OrthoCor Medical, Inc.
- Company type: Private
- Industry: Medical Technology
- Headquarters: Arden Hills, Minnesota
- Key people: Fariborz Boor Boor
- Products: OrthoCor Active System
- Website: www.orthocormedical.com

= OrthoCor =

American medical device company

OrthoCor Medical, Inc. is a privately owned medical device company based in Arden Hills, Minnesota. Founded in 2007, OrthoCor develops drug-free, noninvasive, mobile medical devices aimed at alleviating pain and reducing edema.

== History ==
The company initially worked to address the untapped market between analgesics and joint replacement surgery. In 2009, OrthoCor received Class III clearance from the U.S. Food and Drug Administration (FDA) for the Active System.

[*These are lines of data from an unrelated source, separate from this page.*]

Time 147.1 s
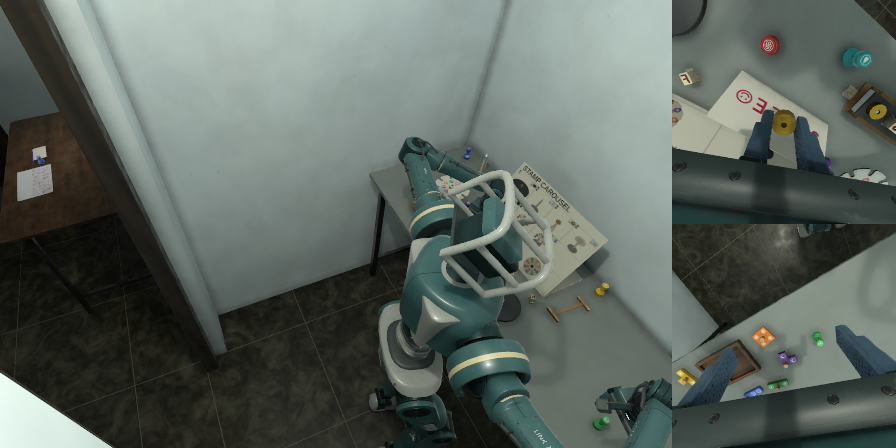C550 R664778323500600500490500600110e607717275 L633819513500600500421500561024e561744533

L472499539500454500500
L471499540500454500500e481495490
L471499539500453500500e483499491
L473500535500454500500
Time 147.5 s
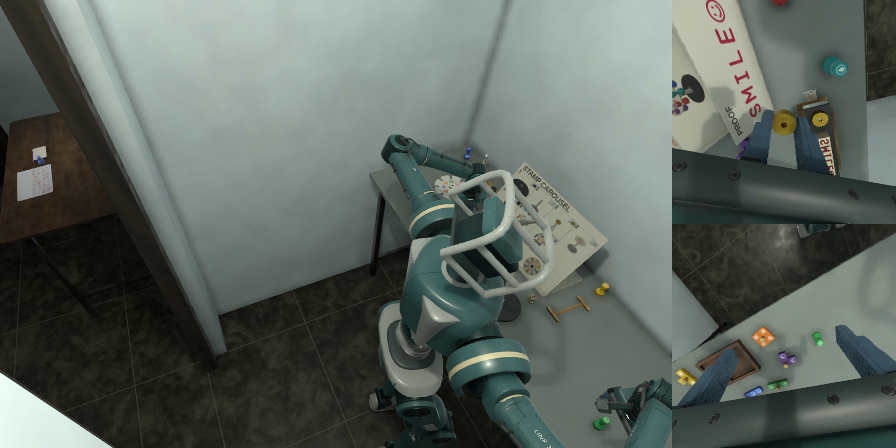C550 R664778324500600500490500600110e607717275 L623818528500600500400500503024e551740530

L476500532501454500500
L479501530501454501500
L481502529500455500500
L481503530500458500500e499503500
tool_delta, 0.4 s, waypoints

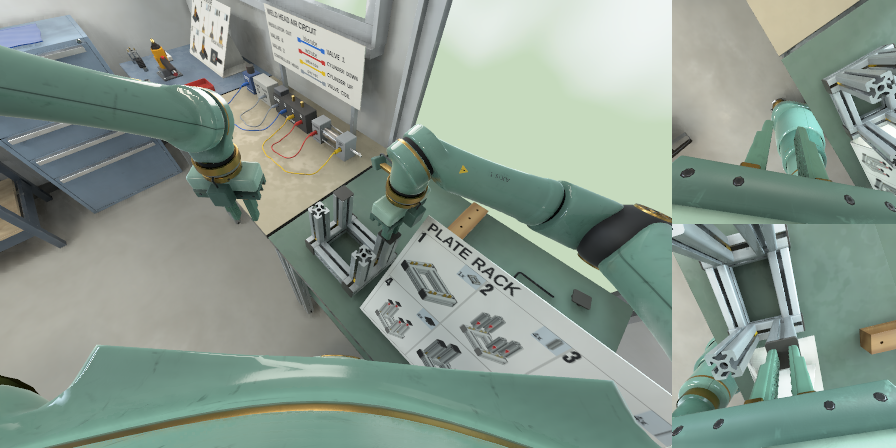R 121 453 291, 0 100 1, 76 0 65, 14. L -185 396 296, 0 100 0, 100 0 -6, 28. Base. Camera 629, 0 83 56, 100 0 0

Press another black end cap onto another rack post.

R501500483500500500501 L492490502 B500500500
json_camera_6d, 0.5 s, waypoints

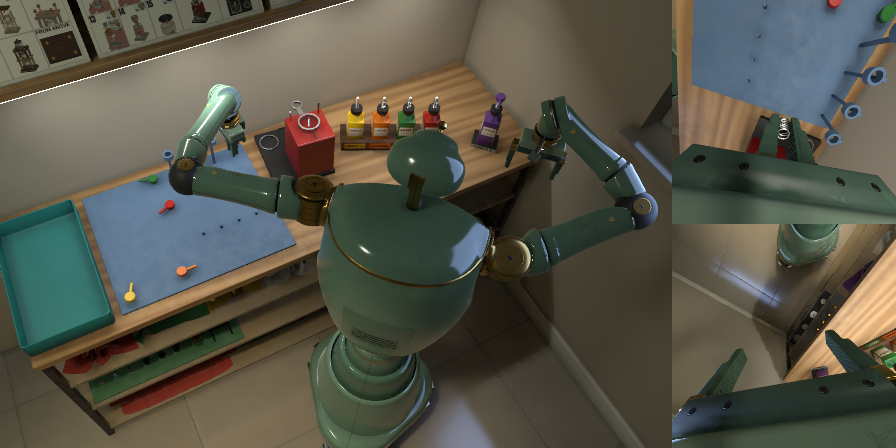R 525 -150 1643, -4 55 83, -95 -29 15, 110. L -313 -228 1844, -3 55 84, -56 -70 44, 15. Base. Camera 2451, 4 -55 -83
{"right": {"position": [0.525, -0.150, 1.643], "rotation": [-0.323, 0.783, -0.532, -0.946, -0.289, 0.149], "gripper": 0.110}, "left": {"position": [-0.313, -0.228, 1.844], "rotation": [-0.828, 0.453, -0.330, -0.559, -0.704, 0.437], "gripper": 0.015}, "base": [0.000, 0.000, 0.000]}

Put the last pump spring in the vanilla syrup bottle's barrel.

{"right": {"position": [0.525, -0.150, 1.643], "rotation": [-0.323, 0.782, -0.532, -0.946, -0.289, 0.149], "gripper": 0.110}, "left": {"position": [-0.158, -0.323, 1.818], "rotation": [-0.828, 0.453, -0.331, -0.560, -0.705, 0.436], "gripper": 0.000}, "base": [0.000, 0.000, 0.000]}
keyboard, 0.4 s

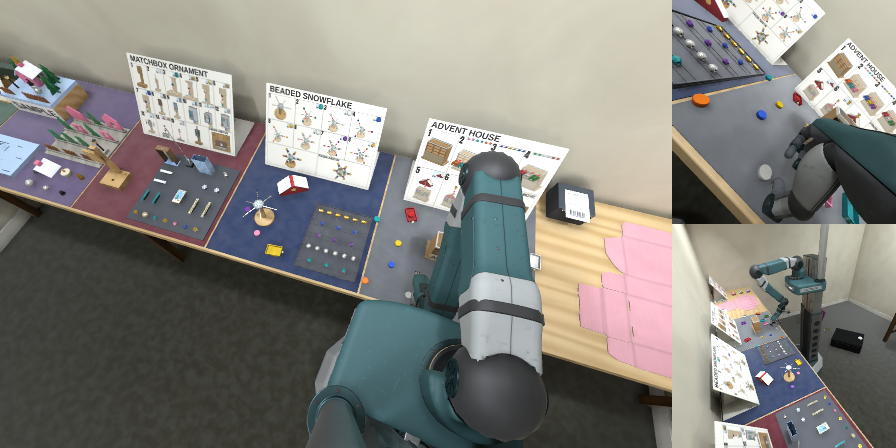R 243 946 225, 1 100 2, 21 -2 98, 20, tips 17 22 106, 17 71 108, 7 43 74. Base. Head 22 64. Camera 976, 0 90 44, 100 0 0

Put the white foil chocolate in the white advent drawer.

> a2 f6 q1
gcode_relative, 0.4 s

In August 2010, the company introduced the OrthoCor Active System, a Class III medical device, following approval from the FDA. The OrthoCor Active System is indicated for adjunctive use in the palliative treatment of post-operative pain and edema in superficial soft tissue.

== Awards ==
In 2012, OrthoCor was named the winner of The Minnesota Cup At the 9th Annual LifeScience Alley Expo event, OrthoCor was a winner of the New Technology Show Case sponsored by Boston Scientific.